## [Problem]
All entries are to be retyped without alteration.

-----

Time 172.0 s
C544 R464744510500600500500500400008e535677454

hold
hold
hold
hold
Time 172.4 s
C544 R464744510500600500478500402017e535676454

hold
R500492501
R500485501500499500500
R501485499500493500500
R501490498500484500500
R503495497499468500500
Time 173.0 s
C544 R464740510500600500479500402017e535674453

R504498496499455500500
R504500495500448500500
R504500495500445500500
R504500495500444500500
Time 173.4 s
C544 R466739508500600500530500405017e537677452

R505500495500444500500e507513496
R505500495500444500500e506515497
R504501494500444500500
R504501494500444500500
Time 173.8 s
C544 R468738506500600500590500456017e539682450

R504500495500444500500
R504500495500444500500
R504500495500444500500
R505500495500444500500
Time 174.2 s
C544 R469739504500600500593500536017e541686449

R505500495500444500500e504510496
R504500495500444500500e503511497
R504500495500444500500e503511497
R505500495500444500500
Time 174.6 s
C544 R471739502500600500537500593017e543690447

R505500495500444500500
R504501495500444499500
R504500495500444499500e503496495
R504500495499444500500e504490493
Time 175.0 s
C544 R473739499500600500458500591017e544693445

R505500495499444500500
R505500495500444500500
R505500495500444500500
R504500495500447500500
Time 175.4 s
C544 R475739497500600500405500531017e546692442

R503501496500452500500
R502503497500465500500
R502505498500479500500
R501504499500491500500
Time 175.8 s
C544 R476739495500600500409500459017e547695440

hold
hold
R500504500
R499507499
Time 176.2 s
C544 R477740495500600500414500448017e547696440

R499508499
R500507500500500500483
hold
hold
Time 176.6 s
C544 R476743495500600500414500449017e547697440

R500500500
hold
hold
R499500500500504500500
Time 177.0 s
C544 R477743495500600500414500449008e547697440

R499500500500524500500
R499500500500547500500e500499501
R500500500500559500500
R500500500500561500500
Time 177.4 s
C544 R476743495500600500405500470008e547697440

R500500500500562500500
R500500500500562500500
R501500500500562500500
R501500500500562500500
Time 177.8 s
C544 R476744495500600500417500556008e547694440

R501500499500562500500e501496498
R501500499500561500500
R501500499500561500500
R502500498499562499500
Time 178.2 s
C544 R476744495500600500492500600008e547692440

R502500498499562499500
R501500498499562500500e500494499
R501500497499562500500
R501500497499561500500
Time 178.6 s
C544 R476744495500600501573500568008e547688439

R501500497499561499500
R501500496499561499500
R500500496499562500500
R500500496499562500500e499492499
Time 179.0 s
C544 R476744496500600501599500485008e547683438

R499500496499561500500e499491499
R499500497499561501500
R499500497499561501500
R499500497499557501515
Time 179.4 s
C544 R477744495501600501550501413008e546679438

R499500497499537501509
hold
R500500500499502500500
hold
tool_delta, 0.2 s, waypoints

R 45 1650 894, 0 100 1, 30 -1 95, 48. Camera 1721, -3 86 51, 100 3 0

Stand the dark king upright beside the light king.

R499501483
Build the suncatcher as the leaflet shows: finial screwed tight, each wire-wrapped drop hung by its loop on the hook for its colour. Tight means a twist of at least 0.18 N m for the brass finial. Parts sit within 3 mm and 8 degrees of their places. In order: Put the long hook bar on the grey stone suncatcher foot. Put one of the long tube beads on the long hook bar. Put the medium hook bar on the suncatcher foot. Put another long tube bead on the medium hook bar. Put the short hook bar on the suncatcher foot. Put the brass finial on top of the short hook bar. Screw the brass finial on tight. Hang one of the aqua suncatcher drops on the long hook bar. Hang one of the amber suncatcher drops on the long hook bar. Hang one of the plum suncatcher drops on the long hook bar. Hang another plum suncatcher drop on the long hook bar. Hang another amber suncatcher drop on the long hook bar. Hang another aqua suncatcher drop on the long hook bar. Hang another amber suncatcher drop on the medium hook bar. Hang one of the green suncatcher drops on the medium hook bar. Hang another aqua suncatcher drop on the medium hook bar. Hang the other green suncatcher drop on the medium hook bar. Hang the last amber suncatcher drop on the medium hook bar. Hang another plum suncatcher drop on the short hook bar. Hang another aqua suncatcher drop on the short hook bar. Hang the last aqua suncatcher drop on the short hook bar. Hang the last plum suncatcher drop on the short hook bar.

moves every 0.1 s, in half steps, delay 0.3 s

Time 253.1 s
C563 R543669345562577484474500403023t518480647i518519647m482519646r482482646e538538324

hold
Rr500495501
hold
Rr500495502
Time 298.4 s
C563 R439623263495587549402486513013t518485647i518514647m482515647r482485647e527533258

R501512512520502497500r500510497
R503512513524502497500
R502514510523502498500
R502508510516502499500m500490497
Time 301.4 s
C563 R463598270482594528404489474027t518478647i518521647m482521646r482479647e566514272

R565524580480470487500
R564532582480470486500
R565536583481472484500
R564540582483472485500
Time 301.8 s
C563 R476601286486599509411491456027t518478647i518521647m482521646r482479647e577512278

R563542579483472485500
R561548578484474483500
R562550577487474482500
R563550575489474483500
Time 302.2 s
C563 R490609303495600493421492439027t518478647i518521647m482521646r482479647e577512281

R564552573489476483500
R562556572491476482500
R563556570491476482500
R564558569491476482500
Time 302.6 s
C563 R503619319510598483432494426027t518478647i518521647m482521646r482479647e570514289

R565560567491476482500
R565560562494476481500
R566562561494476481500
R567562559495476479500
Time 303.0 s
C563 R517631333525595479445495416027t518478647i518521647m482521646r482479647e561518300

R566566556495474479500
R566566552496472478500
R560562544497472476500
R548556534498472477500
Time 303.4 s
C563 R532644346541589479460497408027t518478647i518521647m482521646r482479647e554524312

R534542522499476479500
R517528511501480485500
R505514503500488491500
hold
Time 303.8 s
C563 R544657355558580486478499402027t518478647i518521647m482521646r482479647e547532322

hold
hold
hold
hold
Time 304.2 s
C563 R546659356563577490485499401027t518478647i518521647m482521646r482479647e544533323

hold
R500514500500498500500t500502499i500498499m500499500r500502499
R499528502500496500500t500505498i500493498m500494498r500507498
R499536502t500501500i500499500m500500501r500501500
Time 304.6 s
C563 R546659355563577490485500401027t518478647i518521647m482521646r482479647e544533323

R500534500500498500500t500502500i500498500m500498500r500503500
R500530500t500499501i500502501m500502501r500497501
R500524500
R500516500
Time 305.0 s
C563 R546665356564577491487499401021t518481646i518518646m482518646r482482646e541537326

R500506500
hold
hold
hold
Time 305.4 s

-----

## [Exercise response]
Time 172.0 s
C544 R464744510500600500500500400008e535677454

hold
hold
hold
hold
Time 172.4 s
C544 R464744510500600500478500402017e535676454

hold
R500492501
R500485501500499500500
R501485499500493500500
R501490498500484500500
R503495497499468500500
Time 173.0 s
C544 R464740510500600500479500402017e535674453

R504498496499455500500
R504500495500448500500
R504500495500445500500
R504500495500444500500
Time 173.4 s
C544 R466739508500600500530500405017e537677452

R505500495500444500500e507513496
R505500495500444500500e506515497
R504501494500444500500
R504501494500444500500
Time 173.8 s
C544 R468738506500600500590500456017e539682450

R504500495500444500500
R504500495500444500500
R504500495500444500500
R505500495500444500500
Time 174.2 s
C544 R469739504500600500593500536017e541686449

R505500495500444500500e504510496
R504500495500444500500e503511497
R504500495500444500500e503511497
R505500495500444500500
Time 174.6 s
C544 R471739502500600500537500593017e543690447

R505500495500444500500
R504501495500444499500
R504500495500444499500e503496495
R504500495499444500500e504490493
Time 175.0 s
C544 R473739499500600500458500591017e544693445

R505500495499444500500
R505500495500444500500
R505500495500444500500
R504500495500447500500
Time 175.4 s
C544 R475739497500600500405500531017e546692442

R503501496500452500500
R502503497500465500500
R502505498500479500500
R501504499500491500500
Time 175.8 s
C544 R476739495500600500409500459017e547695440

hold
hold
R500504500
R499507499
Time 176.2 s
C544 R477740495500600500414500448017e547696440

R499508499
R500507500500500500483
hold
hold
Time 176.6 s
C544 R476743495500600500414500449017e547697440

R500500500
hold
hold
R499500500500504500500
Time 177.0 s
C544 R477743495500600500414500449008e547697440

R499500500500524500500
R499500500500547500500e500499501
R500500500500559500500
R500500500500561500500
Time 177.4 s
C544 R476743495500600500405500470008e547697440

R500500500500562500500
R500500500500562500500
R501500500500562500500
R501500500500562500500
Time 177.8 s
C544 R476744495500600500417500556008e547694440

R501500499500562500500e501496498
R501500499500561500500
R501500499500561500500
R502500498499562499500
Time 178.2 s
C544 R476744495500600500492500600008e547692440

R502500498499562499500
R501500498499562500500e500494499
R501500497499562500500
R501500497499561500500
Time 178.6 s
C544 R476744495500600501573500568008e547688439

R501500497499561499500
R501500496499561499500
R500500496499562500500
R500500496499562500500e499492499
Time 179.0 s
C544 R476744496500600501599500485008e547683438

R499500496499561500500e499491499
R499500497499561501500
R499500497499561501500
R499500497499557501515
Time 179.4 s
C544 R477744495501600501550501413008e546679438

R499500497499537501509
hold
R500500500499502500500
hold
tool_delta, 0.2 s, waypoints

R 45 1650 894, 0 100 1, 30 -1 95, 48. Camera 1721, -3 86 51, 100 3 0

Stand the dark king upright beside the light king.

R499501483
Build the suncatcher as the leaflet shows: finial screwed tight, each wire-wrapped drop hung by its loop on the hook for its colour. Tight means a twist of at least 0.18 N m for the brass finial. Parts sit within 3 mm and 8 degrees of their places. In order: Put the long hook bar on the grey stone suncatcher foot. Put one of the long tube beads on the long hook bar. Put the medium hook bar on the suncatcher foot. Put another long tube bead on the medium hook bar. Put the short hook bar on the suncatcher foot. Put the brass finial on top of the short hook bar. Screw the brass finial on tight. Hang one of the aqua suncatcher drops on the long hook bar. Hang one of the amber suncatcher drops on the long hook bar. Hang one of the plum suncatcher drops on the long hook bar. Hang another plum suncatcher drop on the long hook bar. Hang another amber suncatcher drop on the long hook bar. Hang another aqua suncatcher drop on the long hook bar. Hang another amber suncatcher drop on the medium hook bar. Hang one of the green suncatcher drops on the medium hook bar. Hang another aqua suncatcher drop on the medium hook bar. Hang the other green suncatcher drop on the medium hook bar. Hang the last amber suncatcher drop on the medium hook bar. Hang another plum suncatcher drop on the short hook bar. Hang another aqua suncatcher drop on the short hook bar. Hang the last aqua suncatcher drop on the short hook bar. Hang the last plum suncatcher drop on the short hook bar.

moves every 0.1 s, in half steps, delay 0.3 s

Time 253.1 s
C563 R543669345562577484474500403023t518480647i518519647m482519646r482482646e538538324

hold
Rr500495501
hold
Rr500495502
Time 298.4 s
C563 R439623263495587549402486513013t518485647i518514647m482515647r482485647e527533258

R501512512520502497500r500510497
R503512513524502497500
R502514510523502498500
R502508510516502499500m500490497
Time 301.4 s
C563 R463598270482594528404489474027t518478647i518521647m482521646r482479647e566514272

R565524580480470487500
R564532582480470486500
R565536583481472484500
R564540582483472485500
Time 301.8 s
C563 R476601286486599509411491456027t518478647i518521647m482521646r482479647e577512278

R563542579483472485500
R561548578484474483500
R562550577487474482500
R563550575489474483500
Time 302.2 s
C563 R490609303495600493421492439027t518478647i518521647m482521646r482479647e577512281

R564552573489476483500
R562556572491476482500
R563556570491476482500
R564558569491476482500
Time 302.6 s
C563 R503619319510598483432494426027t518478647i518521647m482521646r482479647e570514289

R565560567491476482500
R565560562494476481500
R566562561494476481500
R567562559495476479500
Time 303.0 s
C563 R517631333525595479445495416027t518478647i518521647m482521646r482479647e561518300

R566566556495474479500
R566566552496472478500
R560562544497472476500
R548556534498472477500
Time 303.4 s
C563 R532644346541589479460497408027t518478647i518521647m482521646r482479647e554524312

R534542522499476479500
R517528511501480485500
R505514503500488491500
hold
Time 303.8 s
C563 R544657355558580486478499402027t518478647i518521647m482521646r482479647e547532322

hold
hold
hold
hold
Time 304.2 s
C563 R546659356563577490485499401027t518478647i518521647m482521646r482479647e544533323

hold
R500514500500498500500t500502499i500498499m500499500r500502499
R499528502500496500500t500505498i500493498m500494498r500507498
R499536502t500501500i500499500m500500501r500501500
Time 304.6 s
C563 R546659355563577490485500401027t518478647i518521647m482521646r482479647e544533323

R500534500500498500500t500502500i500498500m500498500r500503500
R500530500t500499501i500502501m500502501r500497501
R500524500
R500516500
Time 305.0 s
C563 R546665356564577491487499401021t518481646i518518646m482518646r482482646e541537326

R500506500
hold
hold
hold
Time 305.4 s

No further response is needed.